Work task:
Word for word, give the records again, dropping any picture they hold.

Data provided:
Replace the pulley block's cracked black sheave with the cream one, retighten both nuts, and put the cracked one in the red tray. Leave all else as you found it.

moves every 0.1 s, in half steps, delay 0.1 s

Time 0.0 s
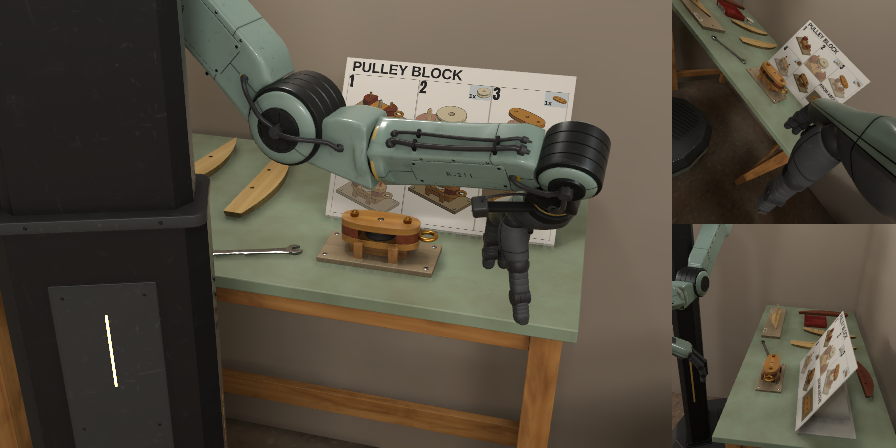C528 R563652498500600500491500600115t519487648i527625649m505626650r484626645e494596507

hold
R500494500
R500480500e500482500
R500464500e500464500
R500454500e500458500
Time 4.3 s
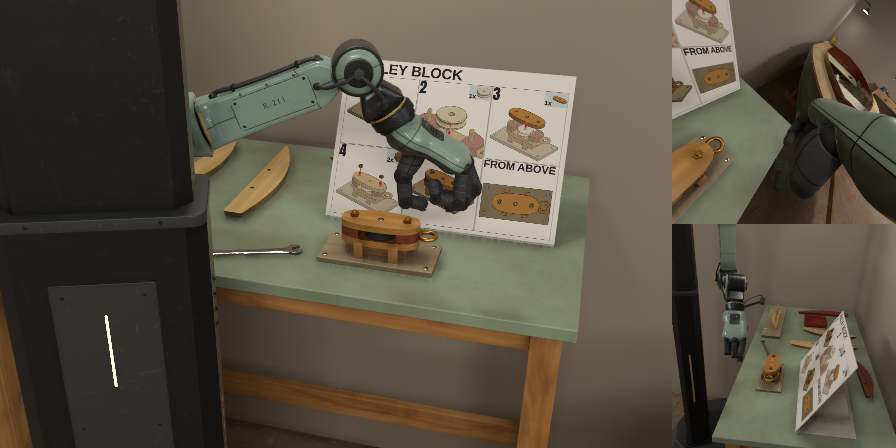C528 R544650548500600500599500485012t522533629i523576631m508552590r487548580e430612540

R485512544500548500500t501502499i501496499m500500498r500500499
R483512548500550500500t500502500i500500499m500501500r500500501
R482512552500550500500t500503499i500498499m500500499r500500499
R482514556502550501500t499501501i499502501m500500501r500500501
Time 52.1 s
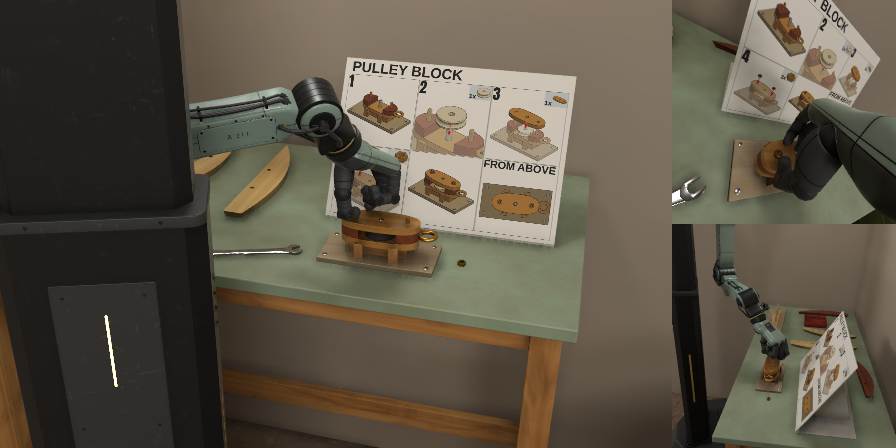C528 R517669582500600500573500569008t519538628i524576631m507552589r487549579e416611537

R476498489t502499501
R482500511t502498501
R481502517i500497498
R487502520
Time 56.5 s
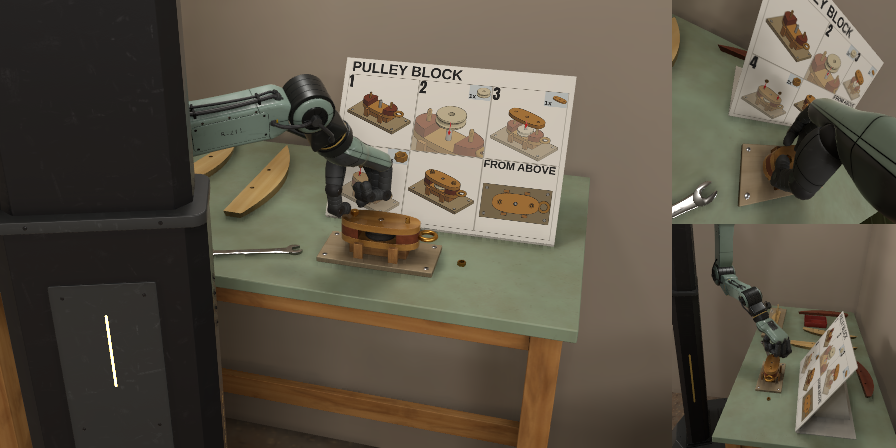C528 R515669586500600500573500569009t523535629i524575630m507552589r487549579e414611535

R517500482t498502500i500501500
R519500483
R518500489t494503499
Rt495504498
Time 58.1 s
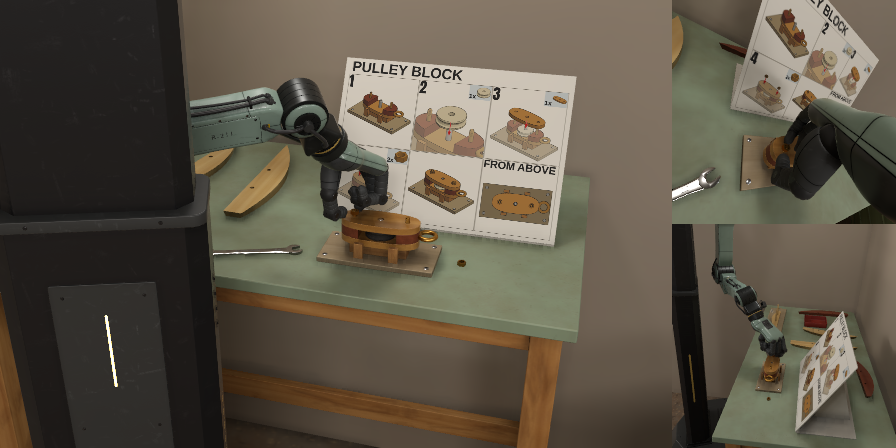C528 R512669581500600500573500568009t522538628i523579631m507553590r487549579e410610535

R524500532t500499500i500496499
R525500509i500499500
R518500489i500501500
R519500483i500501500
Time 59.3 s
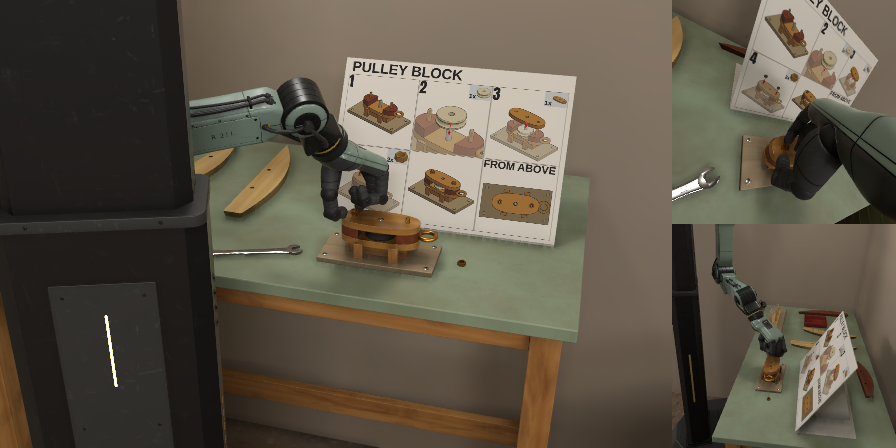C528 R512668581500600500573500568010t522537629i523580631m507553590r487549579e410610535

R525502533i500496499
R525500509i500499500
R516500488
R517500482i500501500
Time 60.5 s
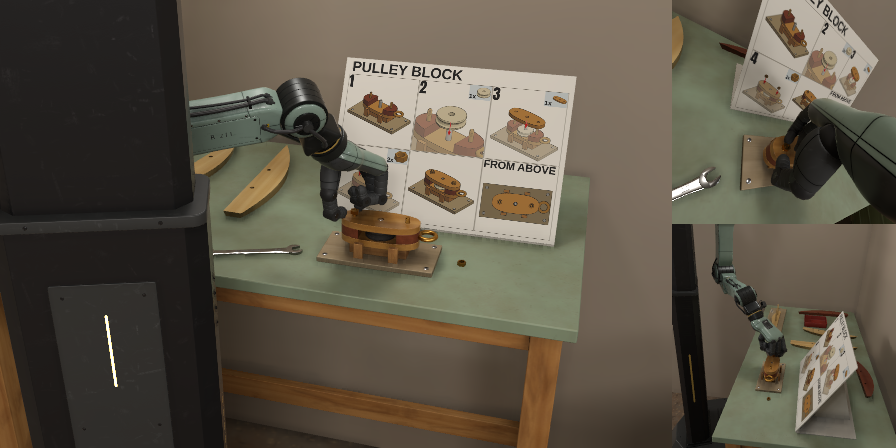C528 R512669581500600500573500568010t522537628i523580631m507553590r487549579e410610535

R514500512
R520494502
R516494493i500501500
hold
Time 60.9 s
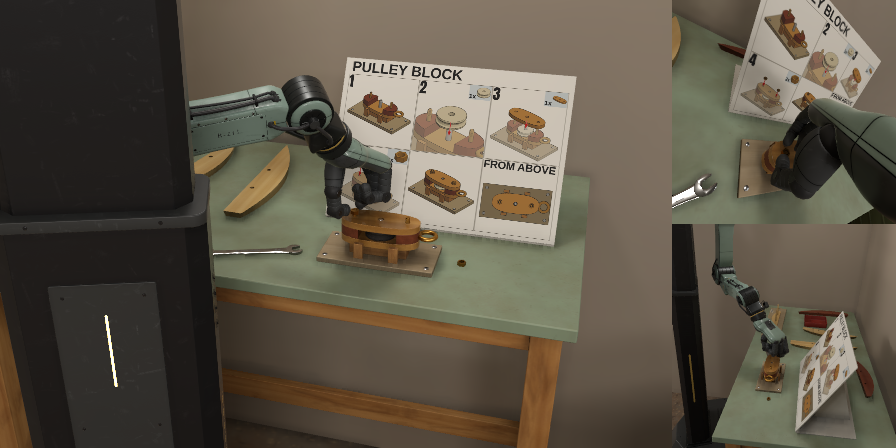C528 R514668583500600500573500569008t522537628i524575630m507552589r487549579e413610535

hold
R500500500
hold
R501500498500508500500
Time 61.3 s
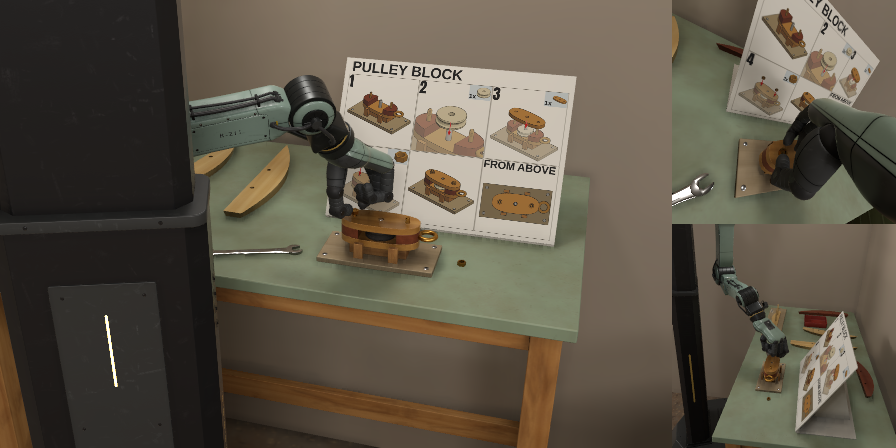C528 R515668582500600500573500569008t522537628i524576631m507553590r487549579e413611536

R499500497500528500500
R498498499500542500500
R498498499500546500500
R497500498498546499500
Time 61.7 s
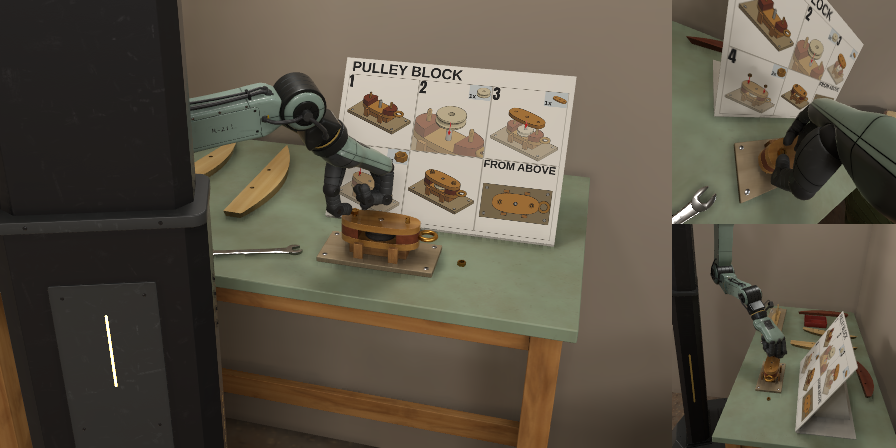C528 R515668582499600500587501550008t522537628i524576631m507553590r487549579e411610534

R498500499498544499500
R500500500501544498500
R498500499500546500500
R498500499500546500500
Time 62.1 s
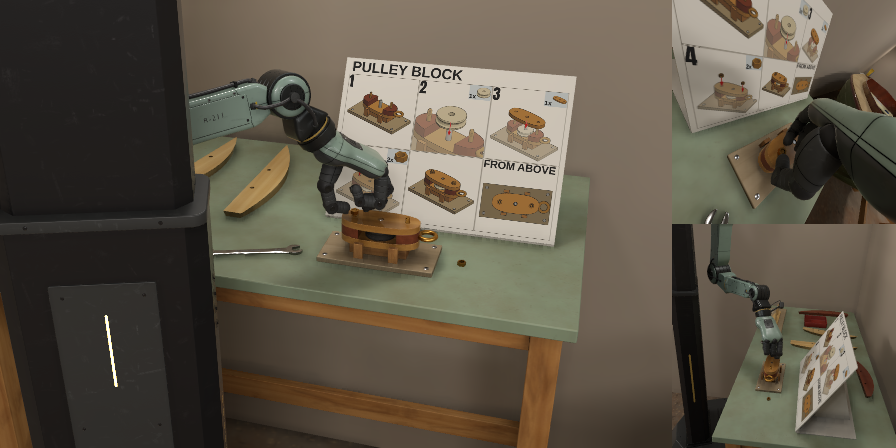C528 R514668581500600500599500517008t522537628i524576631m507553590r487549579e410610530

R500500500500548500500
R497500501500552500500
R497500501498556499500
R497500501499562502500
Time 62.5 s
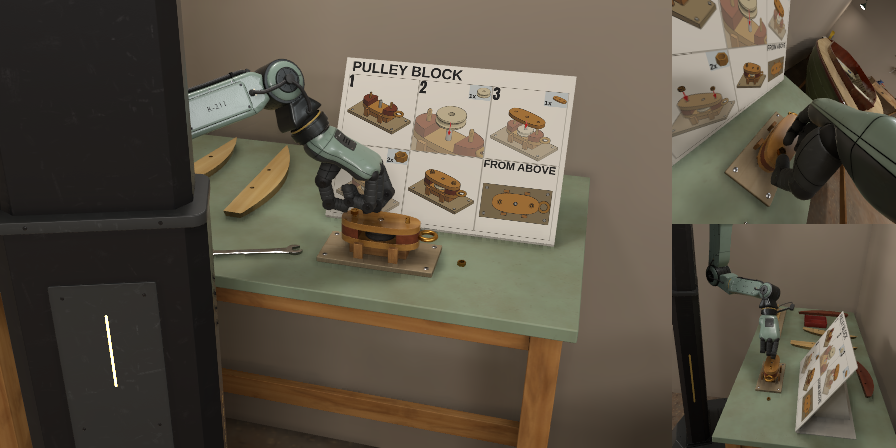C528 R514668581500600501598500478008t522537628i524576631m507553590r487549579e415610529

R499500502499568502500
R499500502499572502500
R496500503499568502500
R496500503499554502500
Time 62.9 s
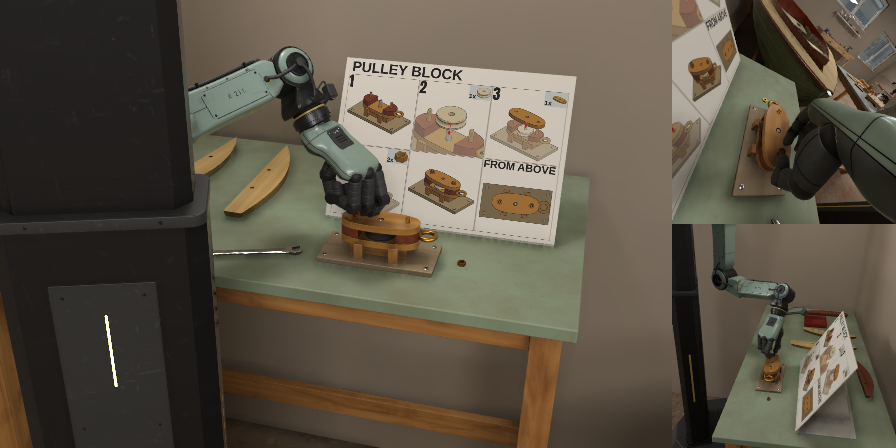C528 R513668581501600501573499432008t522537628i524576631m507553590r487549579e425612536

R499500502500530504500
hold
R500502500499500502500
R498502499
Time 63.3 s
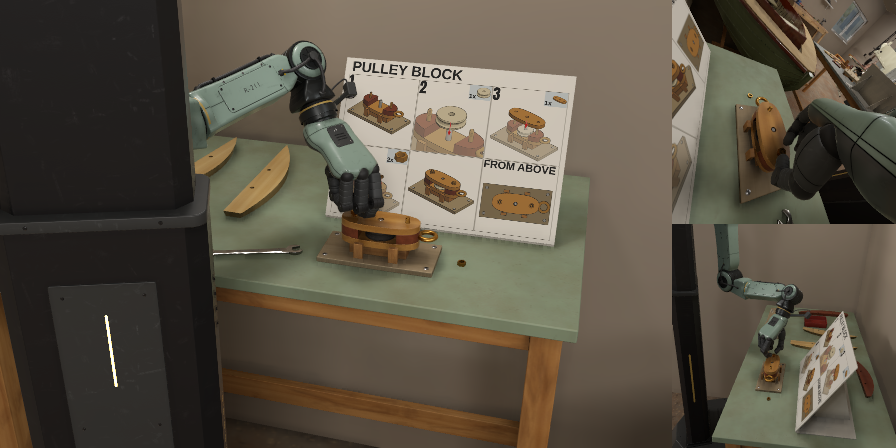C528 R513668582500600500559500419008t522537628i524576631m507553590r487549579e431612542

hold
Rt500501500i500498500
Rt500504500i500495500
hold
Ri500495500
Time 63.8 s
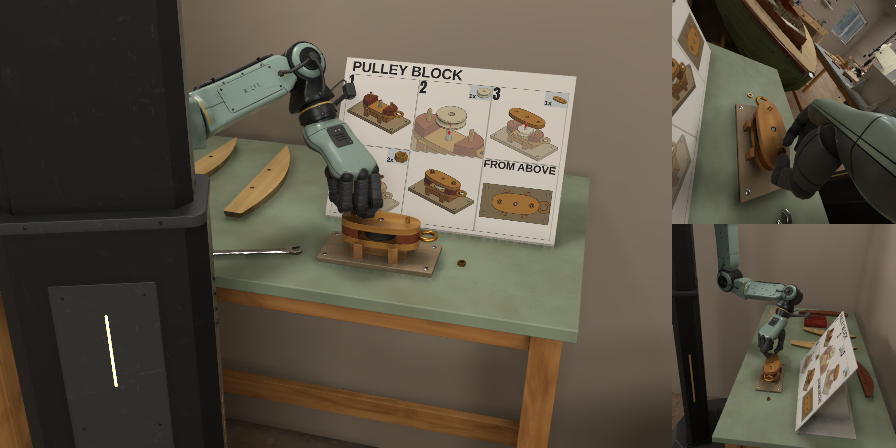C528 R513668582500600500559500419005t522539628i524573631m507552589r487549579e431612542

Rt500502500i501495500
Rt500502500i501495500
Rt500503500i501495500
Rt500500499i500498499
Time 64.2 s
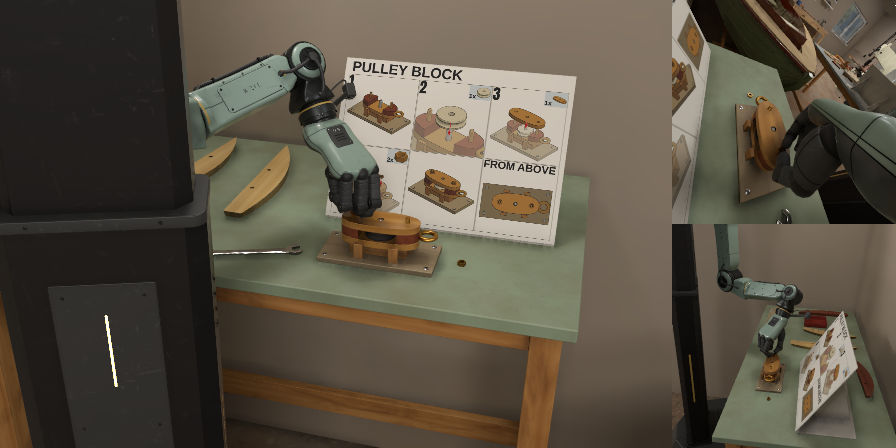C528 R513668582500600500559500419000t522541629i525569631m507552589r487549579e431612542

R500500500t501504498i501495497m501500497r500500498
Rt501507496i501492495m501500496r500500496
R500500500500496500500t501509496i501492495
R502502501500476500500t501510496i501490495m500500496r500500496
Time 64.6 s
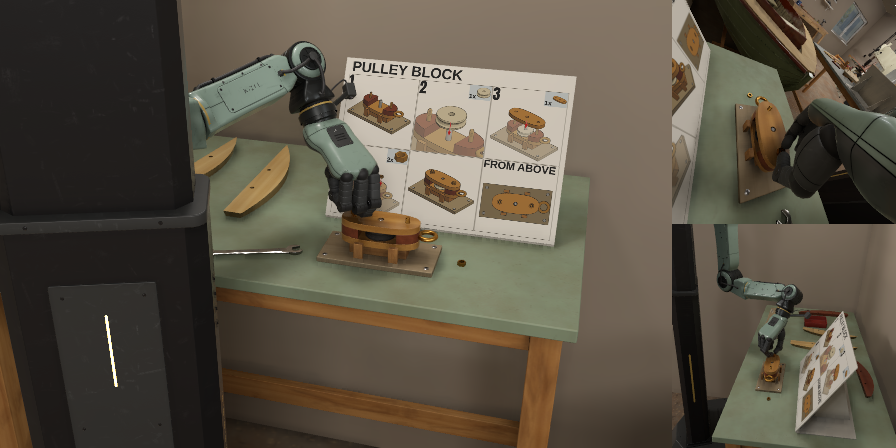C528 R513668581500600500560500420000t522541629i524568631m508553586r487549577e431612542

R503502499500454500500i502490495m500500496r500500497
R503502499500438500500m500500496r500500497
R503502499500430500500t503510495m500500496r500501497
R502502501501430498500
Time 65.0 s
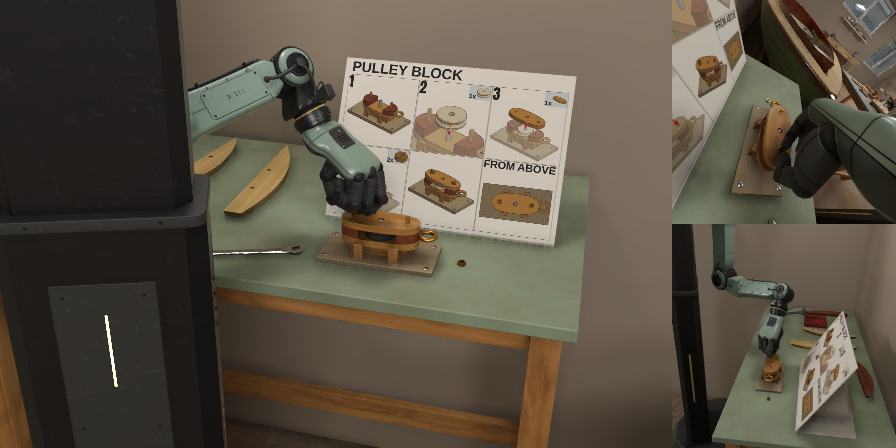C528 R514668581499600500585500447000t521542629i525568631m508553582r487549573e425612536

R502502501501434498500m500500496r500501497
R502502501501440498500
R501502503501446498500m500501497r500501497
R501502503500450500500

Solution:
Replace the pulley block's cracked black sheave with the cream one, retighten both nuts, and put the cracked one in the red tray. Leave all else as you found it.

moves every 0.1 s, in half steps, delay 0.1 s

Time 0.0 s
C528 R563652498500600500491500600115t519487648i527625649m505626650r484626645e494596507

hold
R500494500
R500480500e500482500
R500464500e500464500
R500454500e500458500
Time 4.3 s
C528 R544650548500600500599500485012t522533629i523576631m508552590r487548580e430612540

R485512544500548500500t501502499i501496499m500500498r500500499
R483512548500550500500t500502500i500500499m500501500r500500501
R482512552500550500500t500503499i500498499m500500499r500500499
R482514556502550501500t499501501i499502501m500500501r500500501
Time 52.1 s
C528 R517669582500600500573500569008t519538628i524576631m507552589r487549579e416611537

R476498489t502499501
R482500511t502498501
R481502517i500497498
R487502520
Time 56.5 s
C528 R515669586500600500573500569009t523535629i524575630m507552589r487549579e414611535

R517500482t498502500i500501500
R519500483
R518500489t494503499
Rt495504498
Time 58.1 s
C528 R512669581500600500573500568009t522538628i523579631m507553590r487549579e410610535

R524500532t500499500i500496499
R525500509i500499500
R518500489i500501500
R519500483i500501500
Time 59.3 s
C528 R512668581500600500573500568010t522537629i523580631m507553590r487549579e410610535

R525502533i500496499
R525500509i500499500
R516500488
R517500482i500501500
Time 60.5 s
C528 R512669581500600500573500568010t522537628i523580631m507553590r487549579e410610535

R514500512
R520494502
R516494493i500501500
hold
Time 60.9 s
C528 R514668583500600500573500569008t522537628i524575630m507552589r487549579e413610535

hold
R500500500
hold
R501500498500508500500
Time 61.3 s
C528 R515668582500600500573500569008t522537628i524576631m507553590r487549579e413611536

R499500497500528500500
R498498499500542500500
R498498499500546500500
R497500498498546499500
Time 61.7 s
C528 R515668582499600500587501550008t522537628i524576631m507553590r487549579e411610534

R498500499498544499500
R500500500501544498500
R498500499500546500500
R498500499500546500500
Time 62.1 s
C528 R514668581500600500599500517008t522537628i524576631m507553590r487549579e410610530

R500500500500548500500
R497500501500552500500
R497500501498556499500
R497500501499562502500
Time 62.5 s
C528 R514668581500600501598500478008t522537628i524576631m507553590r487549579e415610529

R499500502499568502500
R499500502499572502500
R496500503499568502500
R496500503499554502500
Time 62.9 s
C528 R513668581501600501573499432008t522537628i524576631m507553590r487549579e425612536

R499500502500530504500
hold
R500502500499500502500
R498502499
Time 63.3 s
C528 R513668582500600500559500419008t522537628i524576631m507553590r487549579e431612542

hold
Rt500501500i500498500
Rt500504500i500495500
hold
Ri500495500
Time 63.8 s
C528 R513668582500600500559500419005t522539628i524573631m507552589r487549579e431612542

Rt500502500i501495500
Rt500502500i501495500
Rt500503500i501495500
Rt500500499i500498499
Time 64.2 s
C528 R513668582500600500559500419000t522541629i525569631m507552589r487549579e431612542

R500500500t501504498i501495497m501500497r500500498
Rt501507496i501492495m501500496r500500496
R500500500500496500500t501509496i501492495
R502502501500476500500t501510496i501490495m500500496r500500496
Time 64.6 s
C528 R513668581500600500560500420000t522541629i524568631m508553586r487549577e431612542

R503502499500454500500i502490495m500500496r500500497
R503502499500438500500m500500496r500500497
R503502499500430500500t503510495m500500496r500501497
R502502501501430498500
Time 65.0 s
C528 R514668581499600500585500447000t521542629i525568631m508553582r487549573e425612536

R502502501501434498500m500500496r500501497
R502502501501440498500
R501502503501446498500m500501497r500501497
R501502503500450500500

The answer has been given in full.